Various research groups have used the TCS to study different aspects of tobacco control policy change. Nguyen, Rosenqvist, and Pekurinen (2012) created a Tobacco Control Policy Index (TCPI) based on four of the six policy components of the TCS: smoke-free laws, bans on tobacco advertising, health warnings on tobacco packaging, and smoking cessation treatment services. They recalculated the TCS scores into a composite score ranging from 0 to 100.Footnote 2 J.R. Bosdriesz, Willemsen, Stronks, and Kunst (2014) calculated TCPI scores for 11 European countries in each year from 1969 onwards. This showed that the cumulation of policy measures follows an approximate S-curve (Fig. 3.1). It also showed that the Dutch government managed to keep up with other countries in Europe, indicating that the Netherlands is neither a leader nor a laggard in tobacco control. However, it was a particularly slow starter. All countries had a zero score in 1969, but the Netherlands kept its zero the longest, after Austria. With the implementation of the Tobacco Act in 1990, the Netherlands caught up and received an average score. Between 1991 and 2002, the Netherlands again was below average, but caught up through improvements in smoking cessation treatment in the middle of the 1990s. With the adoption of the amendments to the Tobacco Act in 2002, Dutch tobacco control strength was again on a par with other countries.

Fig. 3.1
figure 1

Tobacco Control Policy Index scores between 1969 and 2010 in 11 EU countries

With respect to tobacco taxation levels, the Netherlands can be characterised as a follower. Figure 3.2 shows TCPI scores for the level of tobacco taxation , indicated by the real price of cigarettes (Nguyen et al., 2012): this is the actual price corrected for purchasing power. Scores range from 0 to 30, with 15 points for the highest price for a pack of Marlboro Red and 15 points for the highest rank regarding the price of a pack of cigarettes in the most popular price category. Prices are relative to the highest score (30), which was allocated to the United Kingdom in 2007 (Joossens & Raw, 2011).
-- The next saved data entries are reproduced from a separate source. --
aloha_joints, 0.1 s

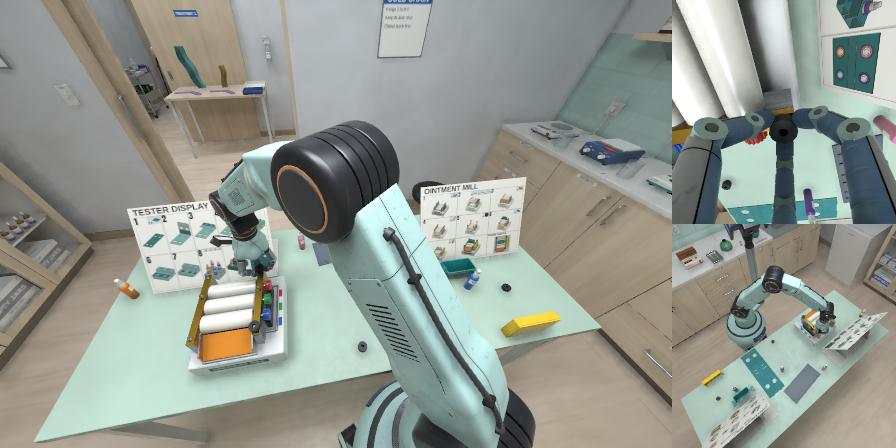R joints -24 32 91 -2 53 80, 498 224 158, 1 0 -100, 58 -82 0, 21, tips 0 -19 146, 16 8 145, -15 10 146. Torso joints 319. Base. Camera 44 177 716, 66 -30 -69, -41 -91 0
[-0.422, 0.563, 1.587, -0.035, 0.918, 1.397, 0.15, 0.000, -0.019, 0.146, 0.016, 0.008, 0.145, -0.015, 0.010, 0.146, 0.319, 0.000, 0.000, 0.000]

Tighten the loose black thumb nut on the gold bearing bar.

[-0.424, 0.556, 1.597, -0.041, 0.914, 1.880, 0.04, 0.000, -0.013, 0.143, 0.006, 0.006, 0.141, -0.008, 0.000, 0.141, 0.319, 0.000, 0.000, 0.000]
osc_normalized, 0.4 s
The Netherlands consistently keeps its real price of cigarettes in tandem with the European average, with a price level somewhat lower than average, while the United Kingdom and Ireland have the most expensive cigarettes.

Fig. 3.2
figure 2

Dates of coming into force of key tobacco control policies in the Netherlands and in the United Kingdom

Although Dutch cigarette prices are among the highest in the EU (only France, Ireland, and the United Kingdom are higher) (Blecher, Ross, & Leon, 2013), cigarettes in the Netherlands are more affordable to the average smoker than in most European countries (Blecher et al., 2013). While it took 28 minutes for the average Dutch smoker to work for one pack of cigarettes in 2010 (the same as in Germany and Belgium), it took 42 minutes in the United Kingdom and as much as 61 in Hungary (Bogdanovica, Murray, McNeill, & Britton, 2012). Indeed, Dutch smokers are less concerned about how much money they spent on cigarettes compared with smokers in other countries (23% compared with, e.g., 61% in France and 49% in the United Kingdom) (ITC Project, 2015).

Conclusion

Compared to most other high-income European countries, the Dutch government was relatively late in its move to regulate tobacco. It took until 2004 to catch up with the rest of Western Europe, and currently just manages to keep up with other EU countries, neither lagging nor trying to be a leader in the field. Tobacco taxation levels are kept in line with the EU average, with real price levels just below average.